PorosBekasi.com – Pemerintah kembali menegaskan komitmennya menjaga kenyamanan dan ketenangan jemaah selama menjalankan ibadah haji.
Salah satunya dengan mengingatkan Kelompok Bimbingan Haji dan Umrah (KBIHU) agar tidak membebankan biaya tambahan di luar ketentuan kepada para jemaah.
Langkah ini diambil untuk mencegah potensi pelanggaran yang dapat merugikan jemaah. Pemerintah juga memastikan akan memberikan sanksi tegas terhadap pihak yang terbukti melakukan praktik tersebut.
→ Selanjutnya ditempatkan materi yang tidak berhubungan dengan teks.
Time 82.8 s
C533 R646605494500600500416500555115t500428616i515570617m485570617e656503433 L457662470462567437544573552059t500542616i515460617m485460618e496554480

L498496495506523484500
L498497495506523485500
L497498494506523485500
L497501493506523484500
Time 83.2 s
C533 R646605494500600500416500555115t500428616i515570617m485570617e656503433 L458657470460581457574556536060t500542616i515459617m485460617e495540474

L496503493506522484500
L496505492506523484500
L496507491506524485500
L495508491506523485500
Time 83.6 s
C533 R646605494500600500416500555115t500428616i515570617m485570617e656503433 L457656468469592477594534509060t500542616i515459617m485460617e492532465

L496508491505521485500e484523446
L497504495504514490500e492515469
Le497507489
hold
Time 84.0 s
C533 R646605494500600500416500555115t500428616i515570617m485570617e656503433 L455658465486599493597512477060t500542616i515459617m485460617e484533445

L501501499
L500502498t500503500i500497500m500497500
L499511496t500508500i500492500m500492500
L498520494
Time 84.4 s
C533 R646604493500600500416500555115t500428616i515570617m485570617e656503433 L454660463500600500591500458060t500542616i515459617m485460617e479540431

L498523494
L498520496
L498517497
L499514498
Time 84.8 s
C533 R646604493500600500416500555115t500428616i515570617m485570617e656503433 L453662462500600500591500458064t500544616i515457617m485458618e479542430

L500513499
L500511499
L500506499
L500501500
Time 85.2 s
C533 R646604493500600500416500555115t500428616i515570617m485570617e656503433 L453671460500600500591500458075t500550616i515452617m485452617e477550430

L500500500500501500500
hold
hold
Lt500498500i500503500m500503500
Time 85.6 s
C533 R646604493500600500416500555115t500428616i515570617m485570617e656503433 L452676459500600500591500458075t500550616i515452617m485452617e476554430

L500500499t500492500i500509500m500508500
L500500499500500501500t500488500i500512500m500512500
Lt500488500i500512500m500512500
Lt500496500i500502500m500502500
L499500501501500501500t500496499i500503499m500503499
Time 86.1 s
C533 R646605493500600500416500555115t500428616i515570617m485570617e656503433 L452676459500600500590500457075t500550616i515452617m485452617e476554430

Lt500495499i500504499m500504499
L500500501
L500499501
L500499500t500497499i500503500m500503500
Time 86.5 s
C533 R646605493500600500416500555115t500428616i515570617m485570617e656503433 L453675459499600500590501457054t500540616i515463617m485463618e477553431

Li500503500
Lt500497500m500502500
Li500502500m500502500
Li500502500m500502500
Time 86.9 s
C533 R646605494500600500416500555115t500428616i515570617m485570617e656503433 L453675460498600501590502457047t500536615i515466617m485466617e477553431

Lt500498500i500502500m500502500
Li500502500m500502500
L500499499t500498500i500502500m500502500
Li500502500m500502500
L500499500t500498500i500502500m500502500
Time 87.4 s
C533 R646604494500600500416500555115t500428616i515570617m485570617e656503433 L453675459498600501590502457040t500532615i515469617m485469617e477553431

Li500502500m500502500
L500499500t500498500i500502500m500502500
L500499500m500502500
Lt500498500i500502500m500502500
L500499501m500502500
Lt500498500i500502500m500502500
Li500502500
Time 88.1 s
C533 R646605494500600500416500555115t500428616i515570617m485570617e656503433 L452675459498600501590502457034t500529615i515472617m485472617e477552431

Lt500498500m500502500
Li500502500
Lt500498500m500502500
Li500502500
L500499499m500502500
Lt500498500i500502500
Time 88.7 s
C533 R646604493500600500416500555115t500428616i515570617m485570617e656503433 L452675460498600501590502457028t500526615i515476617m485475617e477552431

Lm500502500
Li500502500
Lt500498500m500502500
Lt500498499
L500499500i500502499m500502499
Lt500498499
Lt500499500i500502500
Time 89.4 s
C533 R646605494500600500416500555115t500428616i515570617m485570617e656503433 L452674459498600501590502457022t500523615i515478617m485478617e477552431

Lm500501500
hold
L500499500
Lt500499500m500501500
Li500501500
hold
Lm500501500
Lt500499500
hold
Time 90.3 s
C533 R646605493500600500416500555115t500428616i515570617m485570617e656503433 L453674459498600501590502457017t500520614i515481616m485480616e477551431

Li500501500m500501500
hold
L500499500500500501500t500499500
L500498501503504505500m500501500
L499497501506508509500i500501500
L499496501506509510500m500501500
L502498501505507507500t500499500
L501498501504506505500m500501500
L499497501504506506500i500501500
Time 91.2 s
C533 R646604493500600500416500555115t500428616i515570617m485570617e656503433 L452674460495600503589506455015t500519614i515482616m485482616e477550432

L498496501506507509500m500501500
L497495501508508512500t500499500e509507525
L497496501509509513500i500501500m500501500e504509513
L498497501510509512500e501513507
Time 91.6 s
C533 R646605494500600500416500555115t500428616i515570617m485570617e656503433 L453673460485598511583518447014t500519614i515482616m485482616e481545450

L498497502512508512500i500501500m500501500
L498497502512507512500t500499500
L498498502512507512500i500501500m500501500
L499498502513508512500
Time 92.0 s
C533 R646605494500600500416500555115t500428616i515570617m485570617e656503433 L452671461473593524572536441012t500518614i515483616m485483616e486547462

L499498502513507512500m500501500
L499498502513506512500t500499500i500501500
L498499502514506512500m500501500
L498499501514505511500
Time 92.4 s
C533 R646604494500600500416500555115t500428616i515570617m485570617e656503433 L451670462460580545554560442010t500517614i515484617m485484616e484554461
“Kami perlu menegaskan kepada KBIHU agar tidak memungut tambahan biaya apapun kepada jemaah haji. Kami akan menindak tegas oknum-oknum yang melakukan pelanggaran,” kata Juru Bicara Kementerian Haji dan Umrah, Maria Assegaf, dalam konferensi pers, dikutip, Sabtu (25/4/2026).
Sementara itu, data Kementerian Haji dan Umrah per 24 April 2026 mencatat sebanyak 56 kelompok terbang (kloter) dengan total 22.051 jemaah Indonesia telah diberangkatkan ke Arab Saudi.
Dari jumlah tersebut, 17.747 jemaah yang tergabung dalam 45 kloter sudah tiba di Madinah.
Di sisi lain, pemerintah juga mengingatkan jemaah untuk mewaspadai kondisi cuaca di Madinah yang cukup panas. Suhu diperkirakan mencapai 36 derajat Celsius dengan tingkat kelembapan sekitar 25 persen.
“Jadi mohon tetap jaga kesehatan, perbanyak minum air putih, gunakan pelindung kepala, dan kenakan pakaian yang nyaman. Manfaatkan waktu untuk istirahat yang cukup untuk bisa menjaga energi. Manfaatkan pula fasilitas hotel yang sudah disiapkan dan utamakan ibadah yang wajib,” ucapnya.
Maria turut mengimbau jemaah agar tidak ragu meminta bantuan kepada petugas haji jika menghadapi kendala selama berada di Tanah Suci.
“Kami siap membantu kapan pun diperlukan. Mari jaga kebersamaan, saling bantu, dan semoga ibadah haji kita berjalan dengan lancar serta peduh keberkahan. Semoga Allah SWT memudahkan segala ikhtiar kita dan memberikan haji yang mabrur bagi seluruh jemaah,” tutupnya.